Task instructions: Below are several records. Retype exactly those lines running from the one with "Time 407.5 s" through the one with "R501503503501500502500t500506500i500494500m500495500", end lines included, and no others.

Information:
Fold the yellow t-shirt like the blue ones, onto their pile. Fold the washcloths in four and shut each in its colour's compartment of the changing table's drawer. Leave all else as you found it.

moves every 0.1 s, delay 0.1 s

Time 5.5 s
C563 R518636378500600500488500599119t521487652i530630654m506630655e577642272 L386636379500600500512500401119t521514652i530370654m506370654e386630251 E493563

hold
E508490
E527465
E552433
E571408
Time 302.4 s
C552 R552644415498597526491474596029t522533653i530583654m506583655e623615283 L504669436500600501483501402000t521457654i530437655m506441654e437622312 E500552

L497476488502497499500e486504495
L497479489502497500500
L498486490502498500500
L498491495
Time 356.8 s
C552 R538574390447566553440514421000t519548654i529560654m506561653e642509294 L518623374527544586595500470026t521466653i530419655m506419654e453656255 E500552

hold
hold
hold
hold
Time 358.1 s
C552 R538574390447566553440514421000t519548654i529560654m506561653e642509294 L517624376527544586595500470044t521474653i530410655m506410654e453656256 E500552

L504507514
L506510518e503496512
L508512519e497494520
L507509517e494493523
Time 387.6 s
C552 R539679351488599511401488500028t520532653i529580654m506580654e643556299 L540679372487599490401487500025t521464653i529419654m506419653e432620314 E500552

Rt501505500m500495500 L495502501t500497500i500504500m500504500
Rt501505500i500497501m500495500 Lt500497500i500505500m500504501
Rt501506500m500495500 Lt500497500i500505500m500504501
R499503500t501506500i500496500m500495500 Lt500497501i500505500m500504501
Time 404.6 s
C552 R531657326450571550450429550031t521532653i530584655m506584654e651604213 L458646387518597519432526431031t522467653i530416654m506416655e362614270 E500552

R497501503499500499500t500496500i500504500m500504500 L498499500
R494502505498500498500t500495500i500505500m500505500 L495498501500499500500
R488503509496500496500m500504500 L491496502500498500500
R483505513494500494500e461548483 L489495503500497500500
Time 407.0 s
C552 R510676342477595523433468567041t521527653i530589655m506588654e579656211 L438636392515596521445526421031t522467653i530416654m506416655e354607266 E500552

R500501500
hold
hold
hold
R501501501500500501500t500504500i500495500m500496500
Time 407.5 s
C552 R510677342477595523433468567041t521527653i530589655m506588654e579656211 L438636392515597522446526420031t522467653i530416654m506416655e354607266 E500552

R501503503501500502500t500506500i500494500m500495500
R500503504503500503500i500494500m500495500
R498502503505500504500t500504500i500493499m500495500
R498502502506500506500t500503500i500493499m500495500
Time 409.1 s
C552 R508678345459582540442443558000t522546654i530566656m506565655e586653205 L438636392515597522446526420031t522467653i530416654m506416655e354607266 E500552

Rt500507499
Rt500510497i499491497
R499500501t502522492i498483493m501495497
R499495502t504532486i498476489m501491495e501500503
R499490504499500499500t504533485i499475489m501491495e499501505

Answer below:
Time 407.5 s
C552 R510677342477595523433468567041t521527653i530589655m506588654e579656211 L438636392515597522446526420031t522467653i530416654m506416655e354607266 E500552

R501503503501500502500t500506500i500494500m500495500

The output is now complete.